Devlet Bahçeli, Başbakan'ı Maho Ağa'ya Benzetti
MHP Genel Başkanı Devlet Bahçeli, ameliyatından sonraki ilk Meclis grup konuşmasını oturarak yapmıştı.
Bahçeli, bu hafta Meclis grubuna ayakta hitap etti.
Bahçeli, Başbakan'ı Suriye politikasından ötürü Züğürt Ağa'ya benzetti.
MHP Genel Başkanı Devlet Bahçeli partisinin grup toplantısında konuştu.

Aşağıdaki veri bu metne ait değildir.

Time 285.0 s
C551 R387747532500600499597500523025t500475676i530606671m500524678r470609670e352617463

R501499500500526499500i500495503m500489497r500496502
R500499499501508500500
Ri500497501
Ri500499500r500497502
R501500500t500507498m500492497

MHP lideri Bahçeli'nin konuşmasından satırbaşları şöyle:
HÜKÜMETE DIŞPOLİTİKA ELEŞTİRİSİ
"İç ve dış politikada üst üste kaybedilen mevziler ülkemizi zora sokmaktadır. Türkiye siyaseti sıkışma yaşamaktadır. AKP Türkiye'yi meçhule sürüklemektedir. Endişelerimiz bir hayli fazladır. Milli güvenliğimiz aşırı riskle karşı karşıyadır. Artık gizleyecek bir şey kalmamıştır.
İçinde bulunduğumuz şartlar ağırdır, hükümetimiz ise pasiftir. Yaşananlar geleceğimizi rehin altına almaktadır. AKP böylesi çaresizliğe göz göre göre düşmüştür. Ne ortadaoğudaki oyunu doğru okuyabilmiş, ne küresel güçlerin planlarını görebilmiştir. Davutoğlu atmış ama tutmamıştır, gaflet ve yanılgısının kurbanı olmuştur. Bu yanılgının Türkiye'ye yansıması son derece olumsuzdur.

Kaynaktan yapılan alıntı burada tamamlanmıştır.